Order of Operations

Arithmetic

The order of operations is the standard set of rules that determines the sequence in which calculations are performed in a mathematical expression.

Formula

\text{PEMDAS: Parentheses, Exponents, Multiply/Divide (left to right), Add/Subtract (left to right)}

Definition

The order of operations is a set of rules that tells you which math operation to do first when an expression has more than one operation. A common memory aid is PEMDAS: Parentheses, Exponents, Multiplication, Division, Addition, Subtraction.

Example

$2 + 3 \times 4 = 2 + 12 = 14$ (multiply first). NOT $(2+3) \times 4 = 20$ unless parentheses are written.

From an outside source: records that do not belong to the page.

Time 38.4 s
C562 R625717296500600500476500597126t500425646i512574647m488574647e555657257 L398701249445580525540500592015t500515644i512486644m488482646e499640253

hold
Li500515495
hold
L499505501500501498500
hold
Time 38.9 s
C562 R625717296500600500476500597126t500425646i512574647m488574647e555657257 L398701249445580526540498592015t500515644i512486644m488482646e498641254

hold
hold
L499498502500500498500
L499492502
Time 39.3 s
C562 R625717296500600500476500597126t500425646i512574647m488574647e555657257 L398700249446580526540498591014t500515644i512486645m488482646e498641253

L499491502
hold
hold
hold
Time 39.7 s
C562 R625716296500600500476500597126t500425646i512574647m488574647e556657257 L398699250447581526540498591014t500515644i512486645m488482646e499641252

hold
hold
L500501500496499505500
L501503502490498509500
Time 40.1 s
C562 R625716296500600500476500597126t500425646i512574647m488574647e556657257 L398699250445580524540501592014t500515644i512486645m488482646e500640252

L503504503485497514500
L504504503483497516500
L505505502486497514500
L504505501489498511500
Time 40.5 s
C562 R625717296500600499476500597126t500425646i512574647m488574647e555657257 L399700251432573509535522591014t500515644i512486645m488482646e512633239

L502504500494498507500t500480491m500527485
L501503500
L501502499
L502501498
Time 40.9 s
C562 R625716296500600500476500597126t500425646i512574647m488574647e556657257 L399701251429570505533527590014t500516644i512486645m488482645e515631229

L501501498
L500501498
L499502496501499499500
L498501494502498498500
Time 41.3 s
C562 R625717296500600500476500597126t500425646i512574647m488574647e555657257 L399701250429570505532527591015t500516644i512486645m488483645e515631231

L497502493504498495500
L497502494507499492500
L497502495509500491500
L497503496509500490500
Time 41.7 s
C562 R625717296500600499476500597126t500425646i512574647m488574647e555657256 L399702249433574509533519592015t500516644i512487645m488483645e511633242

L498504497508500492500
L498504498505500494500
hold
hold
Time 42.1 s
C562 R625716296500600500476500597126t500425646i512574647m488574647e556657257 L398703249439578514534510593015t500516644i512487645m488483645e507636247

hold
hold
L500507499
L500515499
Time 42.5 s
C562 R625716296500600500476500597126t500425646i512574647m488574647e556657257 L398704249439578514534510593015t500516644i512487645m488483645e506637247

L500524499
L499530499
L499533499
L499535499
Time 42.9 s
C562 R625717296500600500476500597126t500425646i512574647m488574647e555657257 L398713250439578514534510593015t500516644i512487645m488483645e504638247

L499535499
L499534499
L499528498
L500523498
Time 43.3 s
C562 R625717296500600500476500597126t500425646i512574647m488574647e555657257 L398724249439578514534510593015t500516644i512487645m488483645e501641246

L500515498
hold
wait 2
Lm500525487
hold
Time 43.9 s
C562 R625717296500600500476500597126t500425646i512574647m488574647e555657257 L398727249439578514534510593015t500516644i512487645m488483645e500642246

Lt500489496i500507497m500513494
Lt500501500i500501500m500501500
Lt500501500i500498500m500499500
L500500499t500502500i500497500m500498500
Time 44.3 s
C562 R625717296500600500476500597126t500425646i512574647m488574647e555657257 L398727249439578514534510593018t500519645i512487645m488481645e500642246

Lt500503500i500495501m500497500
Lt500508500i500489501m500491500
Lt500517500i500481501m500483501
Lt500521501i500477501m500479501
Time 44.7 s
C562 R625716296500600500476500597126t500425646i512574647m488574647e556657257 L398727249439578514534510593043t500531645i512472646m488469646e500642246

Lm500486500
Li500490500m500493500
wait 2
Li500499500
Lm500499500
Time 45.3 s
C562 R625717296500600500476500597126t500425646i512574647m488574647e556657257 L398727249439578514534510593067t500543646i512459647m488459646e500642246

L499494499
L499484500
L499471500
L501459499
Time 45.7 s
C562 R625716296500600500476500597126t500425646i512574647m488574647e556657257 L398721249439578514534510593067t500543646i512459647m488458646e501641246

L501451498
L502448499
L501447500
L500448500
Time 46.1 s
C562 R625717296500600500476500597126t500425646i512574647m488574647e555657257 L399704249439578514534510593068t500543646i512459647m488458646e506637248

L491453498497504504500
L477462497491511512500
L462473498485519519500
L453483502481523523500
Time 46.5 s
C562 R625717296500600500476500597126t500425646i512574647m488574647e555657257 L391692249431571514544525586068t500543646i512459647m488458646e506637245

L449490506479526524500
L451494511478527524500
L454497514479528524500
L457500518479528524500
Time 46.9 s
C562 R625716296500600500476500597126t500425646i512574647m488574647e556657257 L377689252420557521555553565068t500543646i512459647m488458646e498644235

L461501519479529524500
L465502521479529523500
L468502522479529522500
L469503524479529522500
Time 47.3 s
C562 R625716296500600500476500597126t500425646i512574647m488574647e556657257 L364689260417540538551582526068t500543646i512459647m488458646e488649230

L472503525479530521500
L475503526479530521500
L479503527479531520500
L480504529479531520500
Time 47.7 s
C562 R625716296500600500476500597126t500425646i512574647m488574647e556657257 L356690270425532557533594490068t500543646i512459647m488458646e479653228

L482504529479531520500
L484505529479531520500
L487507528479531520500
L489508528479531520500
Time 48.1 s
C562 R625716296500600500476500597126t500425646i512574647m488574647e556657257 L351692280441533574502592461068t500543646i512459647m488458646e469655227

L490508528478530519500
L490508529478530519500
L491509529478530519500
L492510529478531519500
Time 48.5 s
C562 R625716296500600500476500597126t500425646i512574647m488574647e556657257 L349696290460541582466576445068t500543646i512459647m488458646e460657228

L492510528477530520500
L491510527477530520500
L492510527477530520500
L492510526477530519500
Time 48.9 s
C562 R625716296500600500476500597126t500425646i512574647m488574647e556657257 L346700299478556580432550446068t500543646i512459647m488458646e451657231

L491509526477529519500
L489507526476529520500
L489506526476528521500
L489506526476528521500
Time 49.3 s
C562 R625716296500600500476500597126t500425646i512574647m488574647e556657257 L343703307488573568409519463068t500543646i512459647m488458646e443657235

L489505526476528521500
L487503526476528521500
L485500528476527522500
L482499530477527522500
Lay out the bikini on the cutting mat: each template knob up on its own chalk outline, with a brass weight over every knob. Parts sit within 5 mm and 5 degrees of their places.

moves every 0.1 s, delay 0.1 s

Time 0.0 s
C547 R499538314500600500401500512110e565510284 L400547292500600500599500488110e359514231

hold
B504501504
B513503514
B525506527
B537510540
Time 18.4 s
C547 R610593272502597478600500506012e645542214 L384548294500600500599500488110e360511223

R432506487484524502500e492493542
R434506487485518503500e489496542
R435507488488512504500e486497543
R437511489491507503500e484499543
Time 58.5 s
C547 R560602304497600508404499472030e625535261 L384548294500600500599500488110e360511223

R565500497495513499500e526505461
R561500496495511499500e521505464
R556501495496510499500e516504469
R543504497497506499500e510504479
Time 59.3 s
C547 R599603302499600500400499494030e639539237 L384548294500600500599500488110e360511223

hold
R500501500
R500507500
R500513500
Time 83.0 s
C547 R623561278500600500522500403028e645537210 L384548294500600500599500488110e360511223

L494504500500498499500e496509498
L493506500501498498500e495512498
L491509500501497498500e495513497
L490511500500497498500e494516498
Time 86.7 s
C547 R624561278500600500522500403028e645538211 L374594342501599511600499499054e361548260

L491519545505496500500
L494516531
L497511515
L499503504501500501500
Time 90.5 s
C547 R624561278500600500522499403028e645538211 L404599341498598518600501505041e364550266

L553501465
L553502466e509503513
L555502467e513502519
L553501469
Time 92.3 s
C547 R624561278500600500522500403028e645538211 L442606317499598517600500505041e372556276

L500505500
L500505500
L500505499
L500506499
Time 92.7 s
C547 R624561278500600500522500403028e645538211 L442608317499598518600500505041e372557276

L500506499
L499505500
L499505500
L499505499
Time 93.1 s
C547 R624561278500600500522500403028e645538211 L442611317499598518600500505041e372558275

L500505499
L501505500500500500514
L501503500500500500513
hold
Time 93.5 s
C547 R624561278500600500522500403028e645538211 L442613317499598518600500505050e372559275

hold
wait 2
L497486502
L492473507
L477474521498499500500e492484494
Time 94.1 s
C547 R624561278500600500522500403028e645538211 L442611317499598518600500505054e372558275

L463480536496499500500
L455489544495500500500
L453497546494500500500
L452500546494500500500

Always do multiplication before addition.

Key Insight

"Please Excuse My Dear Aunt Sally" helps you remember PEMDAS. The rules exist so that everyone gets the same answer from the same expression.

Definition

The order of operations: (1) Parentheses and grouping symbols, (2) Exponents and roots, (3) Multiplication and Division from left to right (same priority), (4) Addition and Subtraction from left to right (same priority). Operations at the same priority level are resolved left to right.

Example

$3 + 6^2 / (2 \times 3) - 1 = 3 + 36 / 6 - 1 = 3 + 6 - 1 = 8$. Steps: (1) parentheses: $2\times3=6$, (2) exponent: $6^2=36$, (3) division: $36/6=6$, (4) left-to-right addition/subtraction.

Key Insight

Multiplication and division are at the same level: $12 / 4 \times 3 = 3 \times 3 = 9$ (left to right), NOT $12 / 12 = 1$. This left-to-right rule resolves the ambiguity.

Definition

Order of operations is a syntactic convention for parsing mathematical expressions unambiguously. In formal grammars, it is encoded in operator precedence and associativity rules. Formal languages for mathematics (e.g., Reverse Polish Notation) eliminate the need for precedence rules by making the parse tree explicit.

Example

The expression $2^{3^2}$ is ambiguous without associativity: right-associative (standard) gives $2^{(3^2)} = 2^9 = 512$; left-associative gives $(2^3)^2 = 8^2 = 64$. Mathematics and most programming languages use right-associativity for exponentiation.

Key Insight

Operator precedence is a design decision, not a mathematical law. Different programming languages make different choices (e.g., APL evaluates right to left with no precedence). The PEMDAS convention is standard in mathematics education but is ultimately a convention for disambiguation.